Grüne unterstützen Mahnwache des Blinden- und Sehbehindertenverbandes
Astrid Rothe-Beinlich: auskömmlicher Nachteilsausleich ist überfällig!
BÜNDNIS 90/DIE GRÜNEN Thüringen kämpfen seit vielen Jahren an der Seite des Blinden- und Sehbehindertenverbandes für ein auskömmliches Blindengeld, das den tatsächlichen Nachteilsausgleich sichert. Astrid Rothe-Beinlich, Landessprecherin der Thüringer Bündnisgrünen und erfolgreiche Spitzenkandidatin bei der Landtagswahl wird deshalb auch heute vor Ort dem Blinden- und Sehbehindertenverband ihre Solidarität demonstrieren und die Mahnwache vor der Staatskanzlei unterstützen.
"Mit 220 Euro Blindengeld bildet Thüringen das traurige Schlusslicht in Sachen Blindengeld, seitdem Niedersachsen rückwirkend zum 1.Januar 2009 das Landesblindengeld auf 265 Euro monatlich für Erwachsene und 320 Euro für unter 25jährige angehoben hat und die rote Laterne damit an Thüringen ging", gibt die Grünenpolitikerin aus aktuellem Anlass zu bedenken.
"Selbstbestimmte Teilhabe an der Gesellschaft ist seit jeher Bestandteil unseres Selbstverständnisses bündnisgrüner Politik für Menschen mit Behinderungen. "Selbstbestimmt statt fremdbestimmt" leben hat für uns daher in Theorie wie Praxis oberste Priorität.

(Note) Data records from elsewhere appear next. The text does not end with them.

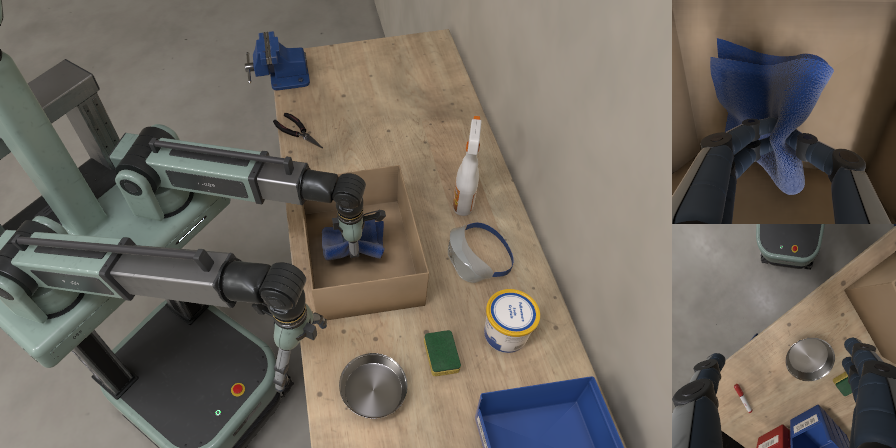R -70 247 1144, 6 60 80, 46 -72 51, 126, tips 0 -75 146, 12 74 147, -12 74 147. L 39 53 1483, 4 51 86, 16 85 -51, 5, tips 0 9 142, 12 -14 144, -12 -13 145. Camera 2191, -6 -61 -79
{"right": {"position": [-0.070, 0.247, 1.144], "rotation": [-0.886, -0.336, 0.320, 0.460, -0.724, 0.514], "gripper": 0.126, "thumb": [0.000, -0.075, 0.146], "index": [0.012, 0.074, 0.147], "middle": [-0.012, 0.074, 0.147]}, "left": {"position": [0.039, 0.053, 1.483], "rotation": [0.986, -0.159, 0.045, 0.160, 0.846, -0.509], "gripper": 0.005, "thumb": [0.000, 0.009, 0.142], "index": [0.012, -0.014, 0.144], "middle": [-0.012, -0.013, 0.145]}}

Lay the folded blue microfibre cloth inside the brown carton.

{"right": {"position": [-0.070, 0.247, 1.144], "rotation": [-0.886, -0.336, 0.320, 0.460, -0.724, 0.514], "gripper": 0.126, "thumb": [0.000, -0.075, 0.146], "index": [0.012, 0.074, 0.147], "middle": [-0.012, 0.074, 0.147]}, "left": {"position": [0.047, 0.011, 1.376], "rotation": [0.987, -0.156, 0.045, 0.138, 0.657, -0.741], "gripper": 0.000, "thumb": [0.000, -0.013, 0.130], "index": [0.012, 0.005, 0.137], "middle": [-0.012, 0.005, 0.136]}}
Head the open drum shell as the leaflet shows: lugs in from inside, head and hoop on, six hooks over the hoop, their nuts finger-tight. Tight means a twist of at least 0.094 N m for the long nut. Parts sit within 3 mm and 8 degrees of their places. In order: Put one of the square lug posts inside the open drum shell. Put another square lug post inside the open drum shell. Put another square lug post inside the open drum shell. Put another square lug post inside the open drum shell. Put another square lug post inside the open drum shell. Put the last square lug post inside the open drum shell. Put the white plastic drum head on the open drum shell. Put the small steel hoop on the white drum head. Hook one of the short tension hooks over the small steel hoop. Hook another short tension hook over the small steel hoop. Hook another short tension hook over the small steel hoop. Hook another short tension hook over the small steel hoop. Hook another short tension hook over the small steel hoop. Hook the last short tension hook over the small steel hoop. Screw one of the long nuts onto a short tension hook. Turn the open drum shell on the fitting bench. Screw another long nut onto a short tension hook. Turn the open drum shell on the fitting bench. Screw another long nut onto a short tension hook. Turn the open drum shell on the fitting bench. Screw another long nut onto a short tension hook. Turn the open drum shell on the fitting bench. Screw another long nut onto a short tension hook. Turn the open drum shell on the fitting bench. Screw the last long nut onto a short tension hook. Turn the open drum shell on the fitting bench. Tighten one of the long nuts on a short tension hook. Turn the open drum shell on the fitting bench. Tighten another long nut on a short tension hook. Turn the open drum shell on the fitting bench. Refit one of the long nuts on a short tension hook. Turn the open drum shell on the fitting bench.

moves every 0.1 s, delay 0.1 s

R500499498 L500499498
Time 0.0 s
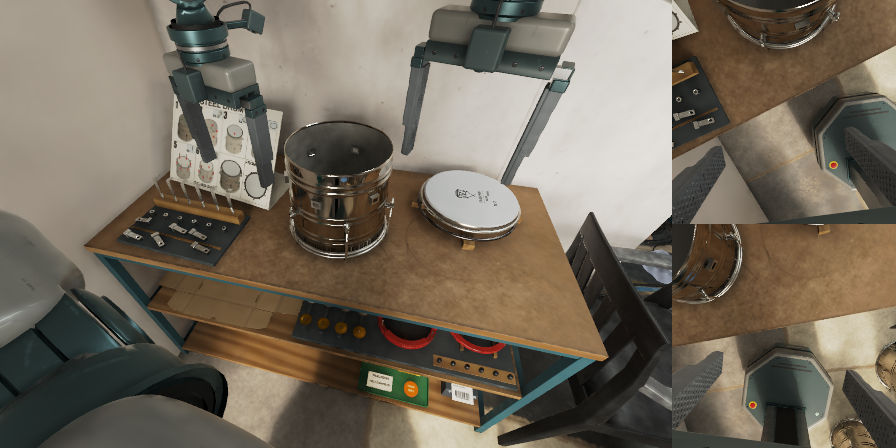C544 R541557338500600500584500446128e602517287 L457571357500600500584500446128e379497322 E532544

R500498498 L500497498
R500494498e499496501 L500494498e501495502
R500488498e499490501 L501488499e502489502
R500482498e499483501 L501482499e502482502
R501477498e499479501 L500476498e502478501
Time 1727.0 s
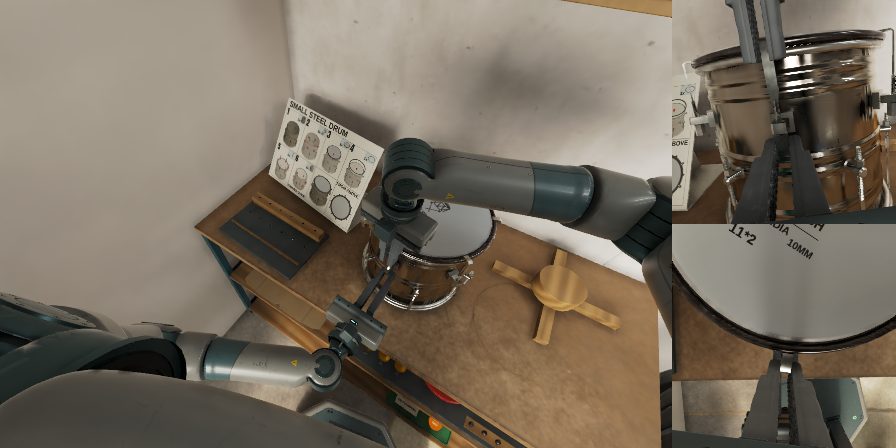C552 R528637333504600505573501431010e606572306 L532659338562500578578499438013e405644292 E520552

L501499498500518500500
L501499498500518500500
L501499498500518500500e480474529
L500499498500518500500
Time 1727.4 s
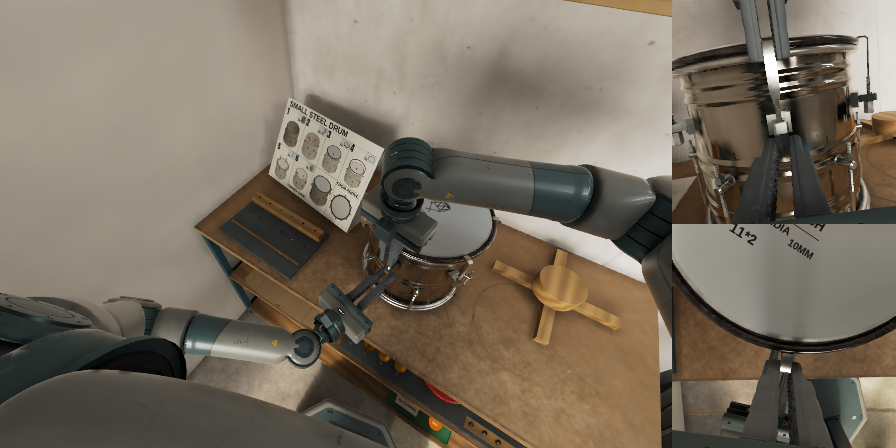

Bündnisgrüne Politik will Menschen mit Behinderungen individuelle Wahlmöglichkeiten eröffnen. Wir kämpfen damit gegen eine Politik, die Menschen mit Behinderungen einen Lebensweg vorgeben möchte oder überhaupt erst behindert. Und genau deshalb braucht es auch ein auskömmliches Blindengeld", ist Astrid Rothe-Beinlich überzeugt.
Für die Zukunft forderte die Grünen-Politikerin von der Bundesregierung ein bundeseinheitliches Teilhabegeld, da nicht nachzuvollziehen sei, dass Blinde in einem Bundesland mehr, in dem anderen aber erheblich weniger oder gar keinen Nachteilsausgleich bekämen. "Dieses muss allerdings die tatsächlichen Bedarfe abdecken", schließt Astrid Rothe-Beinlich.